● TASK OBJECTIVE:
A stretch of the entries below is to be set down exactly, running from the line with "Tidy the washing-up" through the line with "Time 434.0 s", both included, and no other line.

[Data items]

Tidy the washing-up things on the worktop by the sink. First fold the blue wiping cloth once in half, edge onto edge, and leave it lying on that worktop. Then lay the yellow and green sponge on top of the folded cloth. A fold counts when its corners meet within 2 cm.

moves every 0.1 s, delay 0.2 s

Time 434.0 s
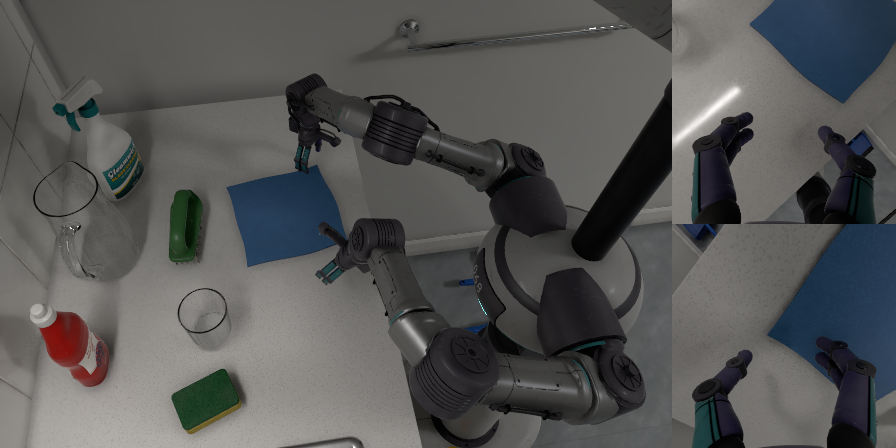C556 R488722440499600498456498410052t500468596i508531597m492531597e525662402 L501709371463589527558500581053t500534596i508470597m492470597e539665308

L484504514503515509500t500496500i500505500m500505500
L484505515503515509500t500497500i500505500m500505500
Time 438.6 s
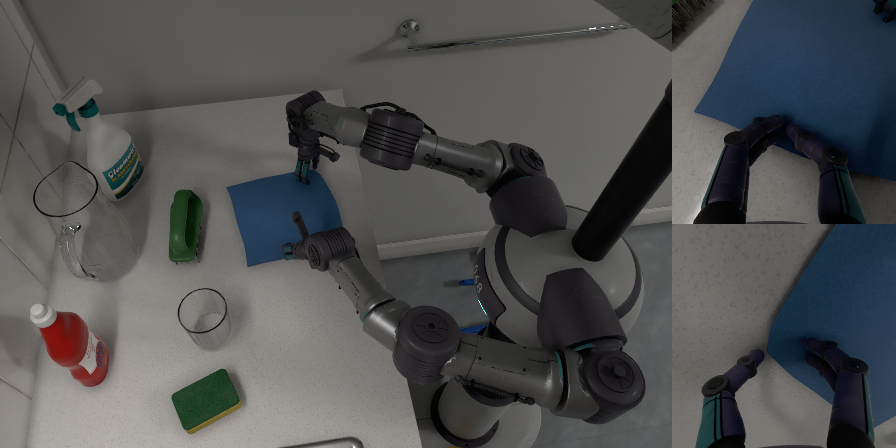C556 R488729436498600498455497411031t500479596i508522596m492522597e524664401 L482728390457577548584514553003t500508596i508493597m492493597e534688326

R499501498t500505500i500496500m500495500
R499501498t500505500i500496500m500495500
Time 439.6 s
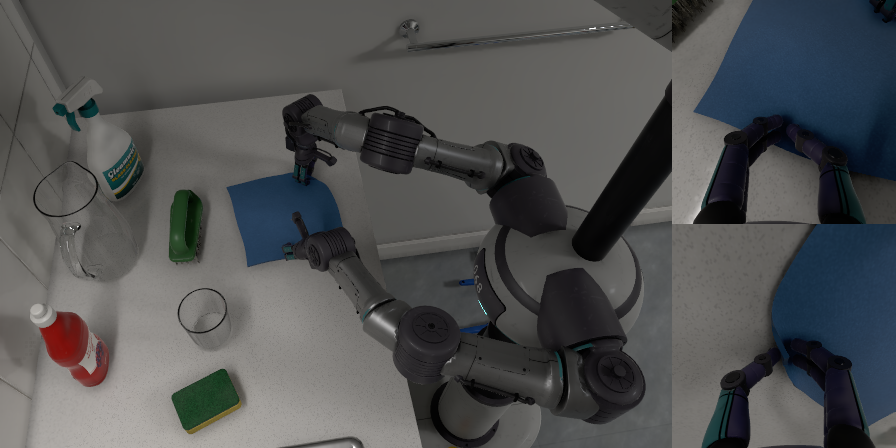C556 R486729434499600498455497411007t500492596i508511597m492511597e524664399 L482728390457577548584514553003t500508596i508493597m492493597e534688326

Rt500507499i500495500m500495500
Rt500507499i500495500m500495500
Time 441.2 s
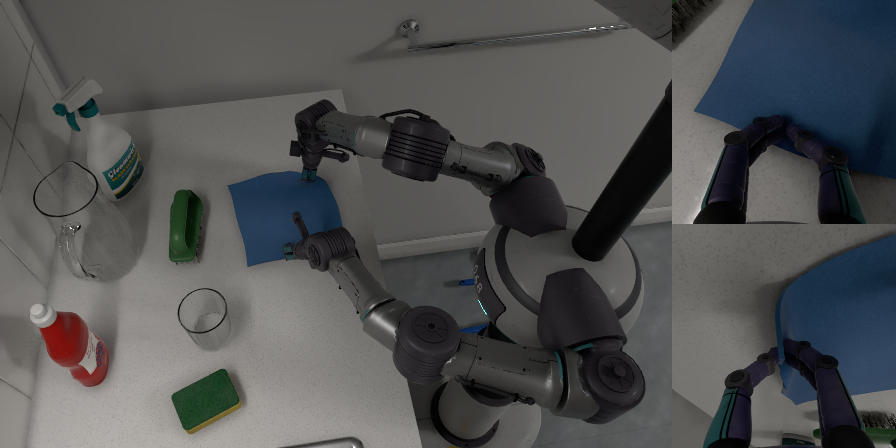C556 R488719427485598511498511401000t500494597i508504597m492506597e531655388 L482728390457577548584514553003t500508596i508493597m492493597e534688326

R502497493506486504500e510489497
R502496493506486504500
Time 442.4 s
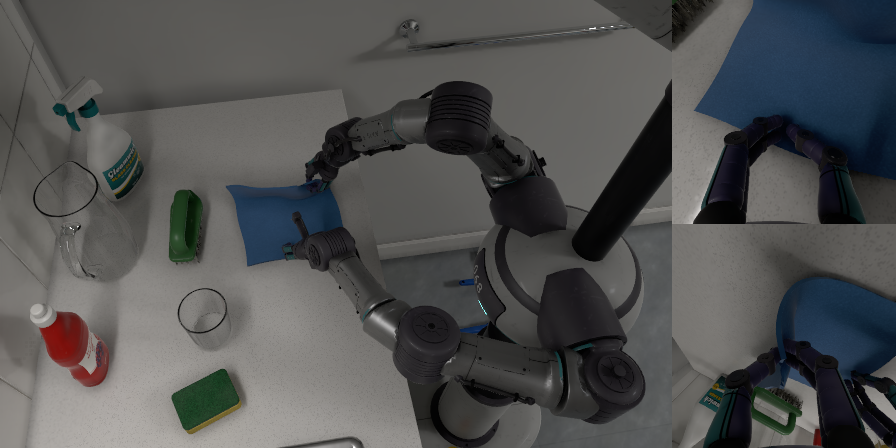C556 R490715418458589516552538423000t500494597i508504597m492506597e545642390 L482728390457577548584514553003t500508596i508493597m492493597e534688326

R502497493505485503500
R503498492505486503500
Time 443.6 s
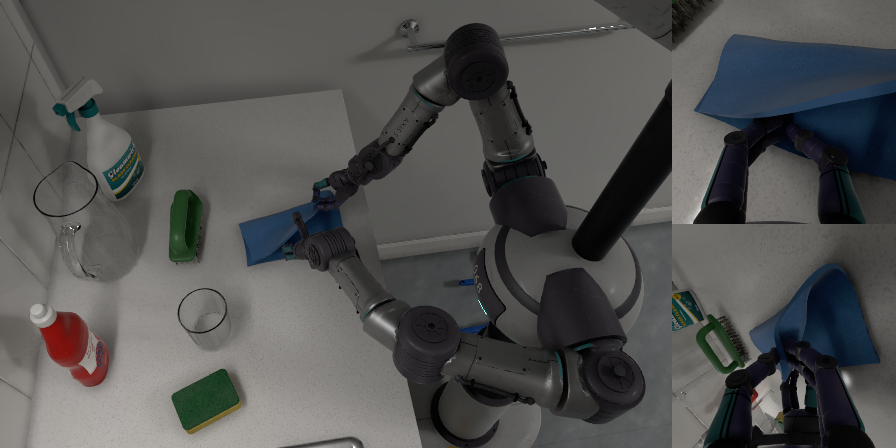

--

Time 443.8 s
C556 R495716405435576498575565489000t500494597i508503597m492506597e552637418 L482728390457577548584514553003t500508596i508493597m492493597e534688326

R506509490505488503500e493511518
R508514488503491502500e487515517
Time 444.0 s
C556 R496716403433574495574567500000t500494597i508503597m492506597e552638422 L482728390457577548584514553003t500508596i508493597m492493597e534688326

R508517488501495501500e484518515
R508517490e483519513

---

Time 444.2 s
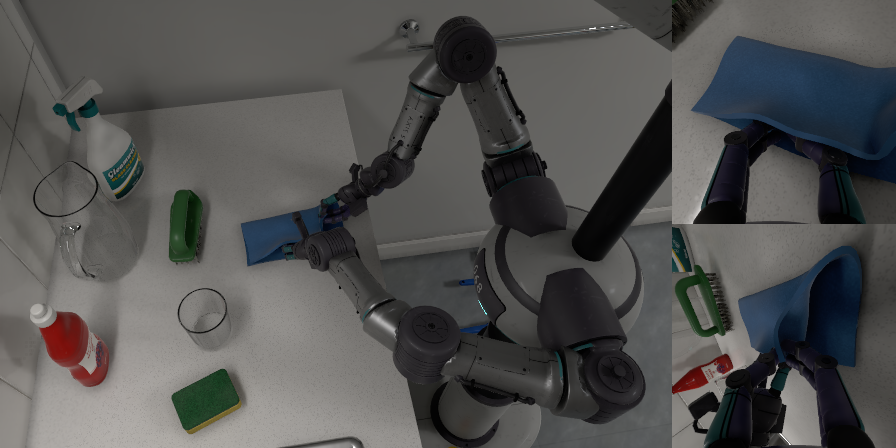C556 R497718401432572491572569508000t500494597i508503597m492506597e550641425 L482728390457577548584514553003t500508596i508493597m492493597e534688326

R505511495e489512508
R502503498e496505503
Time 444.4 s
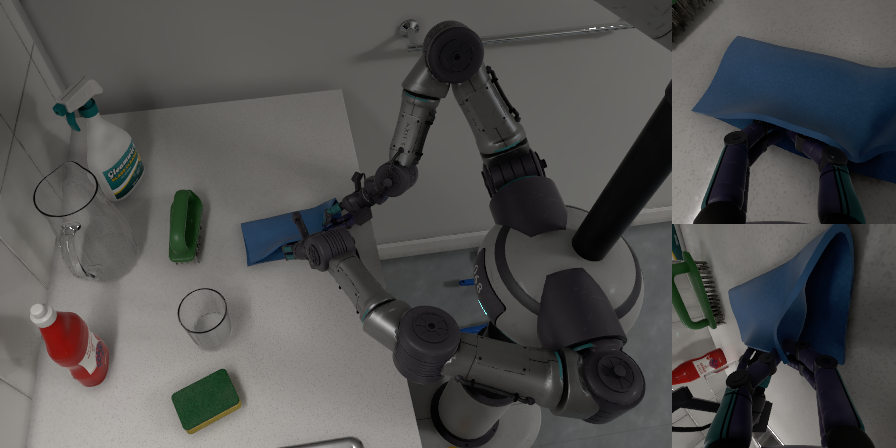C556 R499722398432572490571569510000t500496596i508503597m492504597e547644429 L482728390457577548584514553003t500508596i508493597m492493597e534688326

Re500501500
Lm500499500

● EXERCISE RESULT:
Tidy the washing-up things on the worktop by the sink. First fold the blue wiping cloth once in half, edge onto edge, and leave it lying on that worktop. Then lay the yellow and green sponge on top of the folded cloth. A fold counts when its corners meet within 2 cm.

moves every 0.1 s, delay 0.2 s

Time 434.0 s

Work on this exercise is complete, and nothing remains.